The small farming town where The Dry is set is interchangeable with any number of similar drought-stricken communities. These towns remind me of those I have passed through on family holidays, perhaps on my way to Mildura or the Gold Coast. However, the reality depicted in Jane Harper’s book, for those who live in these small communities, is far more sinister.

In the stark and dry beauty of the Australian farming landscape, there are the families engaged in generation-long feuds with their neighbours, the out-of-towners trying to make a new start and the bar flies on the lookout for a fight. A sense of suspicion and mistrust pervades the town, due to old grievances and a new tragedy. The warmth and mateship of Australian legend are hard to decipher behind the grim reality.

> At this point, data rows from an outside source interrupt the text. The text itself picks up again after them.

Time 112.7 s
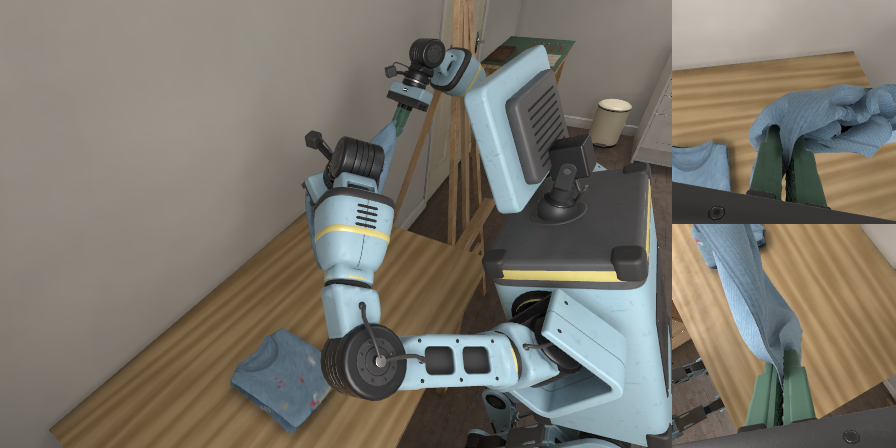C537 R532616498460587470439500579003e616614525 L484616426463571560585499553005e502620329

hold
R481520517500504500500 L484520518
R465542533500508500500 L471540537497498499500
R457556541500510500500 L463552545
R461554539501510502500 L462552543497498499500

In Wimmera, it is not just the setting in a regional Victorian town that is familiar, but also the experience of childhood lived in a small community, exemplified in 11-year-old Ben’s favourite activities of yabbying and BMXing. However, the tragic departure of Ben’s story from the carefree youth that the reader might remember themselves, when a crime quietly and thoroughly upends his life, is in stark contrast with the familiar environment in which the story is set. The contrast makes Ben, and his friend, Fab’s, story all the more heartbreaking.

However, while the setting of these books can make the stories even more accessible, striking and meaningful to readers, in some of my favourite books, a similar sense of familiarity is present even in the most foreign places.

That is part of the beauty of literature. Readers can be forced to reconsider their perceptions of a place and its people, beyond the beauty and obvious charm of a place. In many ways, the local can be as unfamiliar as any foreign country, explored more deeply. In this way, literature can reshape our perspectives and make us question our assumptions, looking beyond the surface to the more complex reality.

In The Dry, The Choke and Wimmera, the surprising and unexpected was set among the familiar, forcing me to take another look at those brittle, dry and beautiful landscapes and the communities within them. And just like any place, there is far more that what initially meets the eye.